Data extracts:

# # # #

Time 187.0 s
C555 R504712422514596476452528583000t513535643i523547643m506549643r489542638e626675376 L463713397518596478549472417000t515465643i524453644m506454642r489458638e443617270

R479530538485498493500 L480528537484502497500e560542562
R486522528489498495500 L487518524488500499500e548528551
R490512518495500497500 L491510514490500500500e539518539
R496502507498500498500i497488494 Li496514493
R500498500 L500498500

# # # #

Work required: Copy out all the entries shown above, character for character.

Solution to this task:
Time 187.0 s
C555 R504712422514596476452528583000t513535643i523547643m506549643r489542638e626675376 L463713397518596478549472417000t515465643i524453644m506454642r489458638e443617270

R479530538485498493500 L480528537484502497500e560542562
R486522528489498495500 L487518524488500499500e548528551
R490512518495500497500 L491510514490500500500e539518539
R496502507498500498500i497488494 Li496514493
R500498500 L500498500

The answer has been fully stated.